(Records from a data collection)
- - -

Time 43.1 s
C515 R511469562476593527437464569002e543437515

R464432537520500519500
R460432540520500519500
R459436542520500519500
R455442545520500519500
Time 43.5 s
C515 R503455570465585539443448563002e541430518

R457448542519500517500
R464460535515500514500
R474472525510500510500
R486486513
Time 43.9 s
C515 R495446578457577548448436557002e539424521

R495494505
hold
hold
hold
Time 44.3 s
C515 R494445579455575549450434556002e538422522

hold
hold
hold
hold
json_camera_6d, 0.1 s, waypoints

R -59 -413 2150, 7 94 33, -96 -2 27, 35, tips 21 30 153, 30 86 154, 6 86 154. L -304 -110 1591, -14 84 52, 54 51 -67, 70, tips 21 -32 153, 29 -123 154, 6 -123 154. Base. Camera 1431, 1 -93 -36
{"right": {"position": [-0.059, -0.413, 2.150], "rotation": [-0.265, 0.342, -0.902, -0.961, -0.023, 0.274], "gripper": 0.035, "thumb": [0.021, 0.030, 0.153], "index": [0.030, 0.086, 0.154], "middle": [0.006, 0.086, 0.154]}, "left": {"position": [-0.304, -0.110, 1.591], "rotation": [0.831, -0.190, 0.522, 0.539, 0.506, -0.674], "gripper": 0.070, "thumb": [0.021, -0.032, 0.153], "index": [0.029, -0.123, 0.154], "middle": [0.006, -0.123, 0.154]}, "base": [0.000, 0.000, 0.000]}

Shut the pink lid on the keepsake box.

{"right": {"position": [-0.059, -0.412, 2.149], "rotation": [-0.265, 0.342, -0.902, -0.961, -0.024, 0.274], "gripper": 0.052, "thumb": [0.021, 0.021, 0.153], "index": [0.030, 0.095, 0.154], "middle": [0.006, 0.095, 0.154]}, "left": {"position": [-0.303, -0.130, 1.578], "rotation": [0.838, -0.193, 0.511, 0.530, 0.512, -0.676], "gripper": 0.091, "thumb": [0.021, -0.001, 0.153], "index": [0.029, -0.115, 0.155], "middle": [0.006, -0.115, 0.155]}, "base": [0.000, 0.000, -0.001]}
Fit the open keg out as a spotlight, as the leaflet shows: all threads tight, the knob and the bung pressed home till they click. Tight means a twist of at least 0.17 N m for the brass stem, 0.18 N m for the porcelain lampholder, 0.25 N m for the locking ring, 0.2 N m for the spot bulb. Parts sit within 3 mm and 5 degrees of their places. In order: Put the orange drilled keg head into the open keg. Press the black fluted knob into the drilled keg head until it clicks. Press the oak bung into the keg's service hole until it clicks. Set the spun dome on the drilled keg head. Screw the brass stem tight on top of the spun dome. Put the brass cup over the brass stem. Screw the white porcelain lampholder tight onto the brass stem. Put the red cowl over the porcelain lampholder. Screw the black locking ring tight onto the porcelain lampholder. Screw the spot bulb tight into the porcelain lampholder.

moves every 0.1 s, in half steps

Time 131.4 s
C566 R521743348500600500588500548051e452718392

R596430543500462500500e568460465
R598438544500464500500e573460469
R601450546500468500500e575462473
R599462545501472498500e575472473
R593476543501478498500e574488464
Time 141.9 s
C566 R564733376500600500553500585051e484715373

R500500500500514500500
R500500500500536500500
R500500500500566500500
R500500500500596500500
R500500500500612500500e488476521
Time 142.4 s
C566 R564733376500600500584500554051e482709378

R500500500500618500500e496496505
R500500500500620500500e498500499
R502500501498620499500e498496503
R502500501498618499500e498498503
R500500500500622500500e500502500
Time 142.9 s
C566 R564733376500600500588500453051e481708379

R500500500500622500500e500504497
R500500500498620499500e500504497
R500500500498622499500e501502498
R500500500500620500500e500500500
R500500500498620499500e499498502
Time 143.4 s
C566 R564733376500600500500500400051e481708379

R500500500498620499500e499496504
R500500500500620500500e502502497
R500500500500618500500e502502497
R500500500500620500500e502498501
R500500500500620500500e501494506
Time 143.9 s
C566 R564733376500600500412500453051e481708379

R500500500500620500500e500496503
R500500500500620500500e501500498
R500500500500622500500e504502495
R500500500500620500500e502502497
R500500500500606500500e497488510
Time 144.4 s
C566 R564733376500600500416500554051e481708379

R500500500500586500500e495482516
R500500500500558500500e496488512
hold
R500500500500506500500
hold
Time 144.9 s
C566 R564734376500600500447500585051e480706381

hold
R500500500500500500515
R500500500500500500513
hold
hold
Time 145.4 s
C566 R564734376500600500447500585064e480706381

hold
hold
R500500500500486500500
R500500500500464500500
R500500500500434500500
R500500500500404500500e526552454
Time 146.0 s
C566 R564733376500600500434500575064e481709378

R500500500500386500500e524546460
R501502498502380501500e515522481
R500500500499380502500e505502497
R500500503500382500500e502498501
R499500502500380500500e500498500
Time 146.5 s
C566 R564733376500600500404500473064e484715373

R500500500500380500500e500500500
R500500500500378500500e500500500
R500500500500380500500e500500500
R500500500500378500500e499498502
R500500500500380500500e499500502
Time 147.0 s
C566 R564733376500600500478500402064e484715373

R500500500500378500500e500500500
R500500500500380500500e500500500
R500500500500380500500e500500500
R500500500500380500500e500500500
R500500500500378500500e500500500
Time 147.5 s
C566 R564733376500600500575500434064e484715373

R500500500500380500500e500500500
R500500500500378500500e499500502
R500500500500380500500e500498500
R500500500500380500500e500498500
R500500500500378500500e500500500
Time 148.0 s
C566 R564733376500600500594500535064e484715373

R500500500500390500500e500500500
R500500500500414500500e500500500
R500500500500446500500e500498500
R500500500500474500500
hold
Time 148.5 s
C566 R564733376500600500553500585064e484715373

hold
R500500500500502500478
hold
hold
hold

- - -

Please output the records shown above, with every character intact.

Time 43.1 s
C515 R511469562476593527437464569002e543437515

R464432537520500519500
R460432540520500519500
R459436542520500519500
R455442545520500519500
Time 43.5 s
C515 R503455570465585539443448563002e541430518

R457448542519500517500
R464460535515500514500
R474472525510500510500
R486486513
Time 43.9 s
C515 R495446578457577548448436557002e539424521

R495494505
hold
hold
hold
Time 44.3 s
C515 R494445579455575549450434556002e538422522

hold
hold
hold
hold
json_camera_6d, 0.1 s, waypoints

R -59 -413 2150, 7 94 33, -96 -2 27, 35, tips 21 30 153, 30 86 154, 6 86 154. L -304 -110 1591, -14 84 52, 54 51 -67, 70, tips 21 -32 153, 29 -123 154, 6 -123 154. Base. Camera 1431, 1 -93 -36
{"right": {"position": [-0.059, -0.413, 2.150], "rotation": [-0.265, 0.342, -0.902, -0.961, -0.023, 0.274], "gripper": 0.035, "thumb": [0.021, 0.030, 0.153], "index": [0.030, 0.086, 0.154], "middle": [0.006, 0.086, 0.154]}, "left": {"position": [-0.304, -0.110, 1.591], "rotation": [0.831, -0.190, 0.522, 0.539, 0.506, -0.674], "gripper": 0.070, "thumb": [0.021, -0.032, 0.153], "index": [0.029, -0.123, 0.154], "middle": [0.006, -0.123, 0.154]}, "base": [0.000, 0.000, 0.000]}

Shut the pink lid on the keepsake box.

{"right": {"position": [-0.059, -0.412, 2.149], "rotation": [-0.265, 0.342, -0.902, -0.961, -0.024, 0.274], "gripper": 0.052, "thumb": [0.021, 0.021, 0.153], "index": [0.030, 0.095, 0.154], "middle": [0.006, 0.095, 0.154]}, "left": {"position": [-0.303, -0.130, 1.578], "rotation": [0.838, -0.193, 0.511, 0.530, 0.512, -0.676], "gripper": 0.091, "thumb": [0.021, -0.001, 0.153], "index": [0.029, -0.115, 0.155], "middle": [0.006, -0.115, 0.155]}, "base": [0.000, 0.000, -0.001]}
Fit the open keg out as a spotlight, as the leaflet shows: all threads tight, the knob and the bung pressed home till they click. Tight means a twist of at least 0.17 N m for the brass stem, 0.18 N m for the porcelain lampholder, 0.25 N m for the locking ring, 0.2 N m for the spot bulb. Parts sit within 3 mm and 5 degrees of their places. In order: Put the orange drilled keg head into the open keg. Press the black fluted knob into the drilled keg head until it clicks. Press the oak bung into the keg's service hole until it clicks. Set the spun dome on the drilled keg head. Screw the brass stem tight on top of the spun dome. Put the brass cup over the brass stem. Screw the white porcelain lampholder tight onto the brass stem. Put the red cowl over the porcelain lampholder. Screw the black locking ring tight onto the porcelain lampholder. Screw the spot bulb tight into the porcelain lampholder.

moves every 0.1 s, in half steps

Time 131.4 s
C566 R521743348500600500588500548051e452718392

R596430543500462500500e568460465
R598438544500464500500e573460469
R601450546500468500500e575462473
R599462545501472498500e575472473
R593476543501478498500e574488464
Time 141.9 s
C566 R564733376500600500553500585051e484715373

R500500500500514500500
R500500500500536500500
R500500500500566500500
R500500500500596500500
R500500500500612500500e488476521
Time 142.4 s
C566 R564733376500600500584500554051e482709378

R500500500500618500500e496496505
R500500500500620500500e498500499
R502500501498620499500e498496503
R502500501498618499500e498498503
R500500500500622500500e500502500
Time 142.9 s
C566 R564733376500600500588500453051e481708379

R500500500500622500500e500504497
R500500500498620499500e500504497
R500500500498622499500e501502498
R500500500500620500500e500500500
R500500500498620499500e499498502
Time 143.4 s
C566 R564733376500600500500500400051e481708379

R500500500498620499500e499496504
R500500500500620500500e502502497
R500500500500618500500e502502497
R500500500500620500500e502498501
R500500500500620500500e501494506
Time 143.9 s
C566 R564733376500600500412500453051e481708379

R500500500500620500500e500496503
R500500500500620500500e501500498
R500500500500622500500e504502495
R500500500500620500500e502502497
R500500500500606500500e497488510
Time 144.4 s
C566 R564733376500600500416500554051e481708379

R500500500500586500500e495482516
R500500500500558500500e496488512
hold
R500500500500506500500
hold
Time 144.9 s
C566 R564734376500600500447500585051e480706381

hold
R500500500500500500515
R500500500500500500513
hold
hold
Time 145.4 s
C566 R564734376500600500447500585064e480706381

hold
hold
R500500500500486500500
R500500500500464500500
R500500500500434500500
R500500500500404500500e526552454
Time 146.0 s
C566 R564733376500600500434500575064e481709378

R500500500500386500500e524546460
R501502498502380501500e515522481
R500500500499380502500e505502497
R500500503500382500500e502498501
R499500502500380500500e500498500
Time 146.5 s
C566 R564733376500600500404500473064e484715373

R500500500500380500500e500500500
R500500500500378500500e500500500
R500500500500380500500e500500500
R500500500500378500500e499498502
R500500500500380500500e499500502
Time 147.0 s
C566 R564733376500600500478500402064e484715373

R500500500500378500500e500500500
R500500500500380500500e500500500
R500500500500380500500e500500500
R500500500500380500500e500500500
R500500500500378500500e500500500
Time 147.5 s
C566 R564733376500600500575500434064e484715373

R500500500500380500500e500500500
R500500500500378500500e499500502
R500500500500380500500e500498500
R500500500500380500500e500498500
R500500500500378500500e500500500
Time 148.0 s
C566 R564733376500600500594500535064e484715373

R500500500500390500500e500500500
R500500500500414500500e500500500
R500500500500446500500e500498500
R500500500500474500500
hold
Time 148.5 s
C566 R564733376500600500553500585064e484715373

hold
R500500500500502500478
hold
hold
hold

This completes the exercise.